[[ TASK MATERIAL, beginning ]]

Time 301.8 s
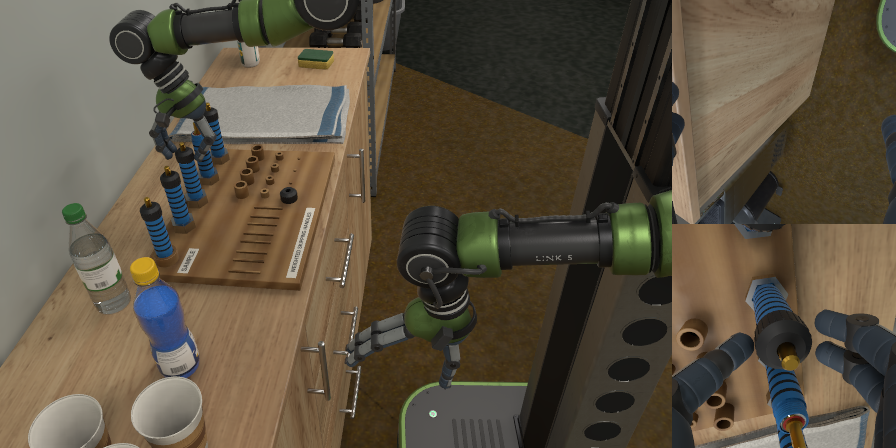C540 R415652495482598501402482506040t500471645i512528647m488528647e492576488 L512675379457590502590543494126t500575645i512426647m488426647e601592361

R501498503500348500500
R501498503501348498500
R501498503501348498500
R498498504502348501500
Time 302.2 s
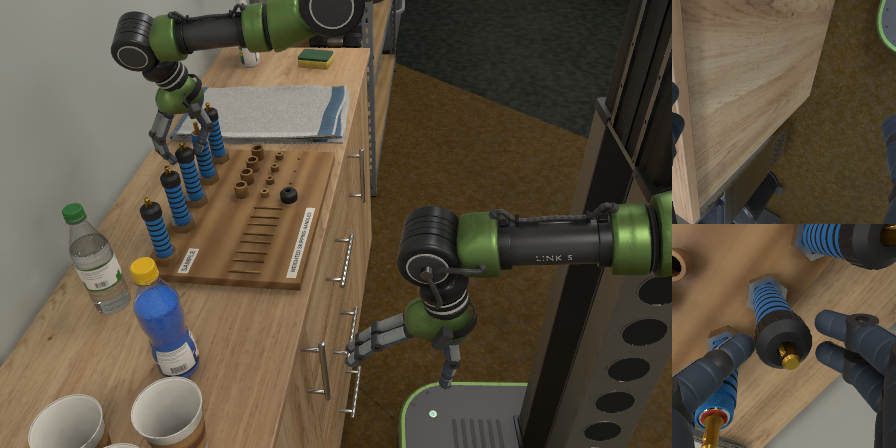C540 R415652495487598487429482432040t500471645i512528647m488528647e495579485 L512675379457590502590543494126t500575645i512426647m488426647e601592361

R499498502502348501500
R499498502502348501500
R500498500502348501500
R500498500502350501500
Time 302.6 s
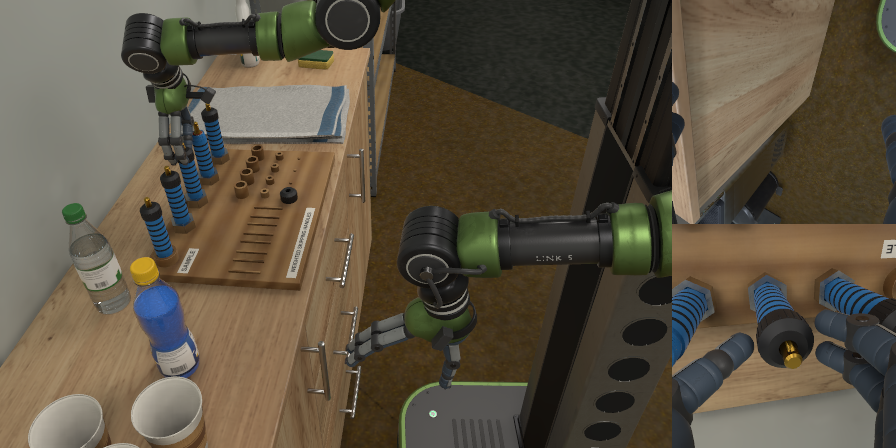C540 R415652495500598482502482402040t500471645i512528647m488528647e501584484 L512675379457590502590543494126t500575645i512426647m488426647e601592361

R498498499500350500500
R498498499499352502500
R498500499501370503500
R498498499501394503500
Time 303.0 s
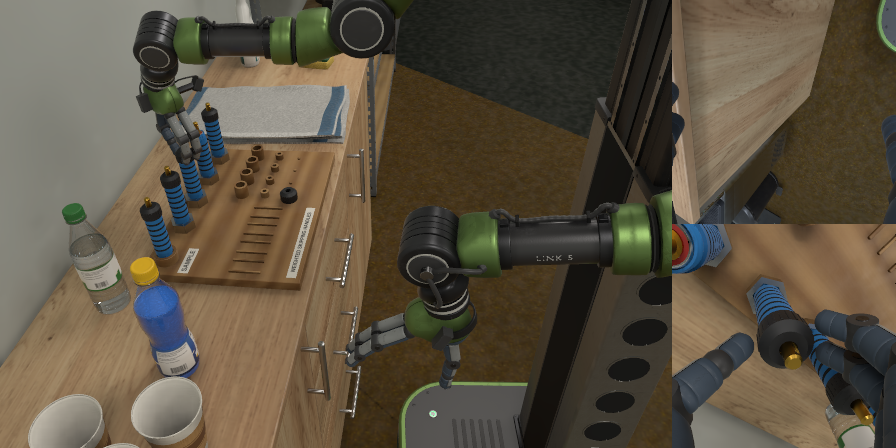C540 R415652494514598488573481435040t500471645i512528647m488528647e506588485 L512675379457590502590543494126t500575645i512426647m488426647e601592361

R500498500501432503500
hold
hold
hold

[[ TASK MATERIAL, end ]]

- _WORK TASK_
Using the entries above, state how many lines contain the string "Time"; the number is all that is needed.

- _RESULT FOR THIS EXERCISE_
4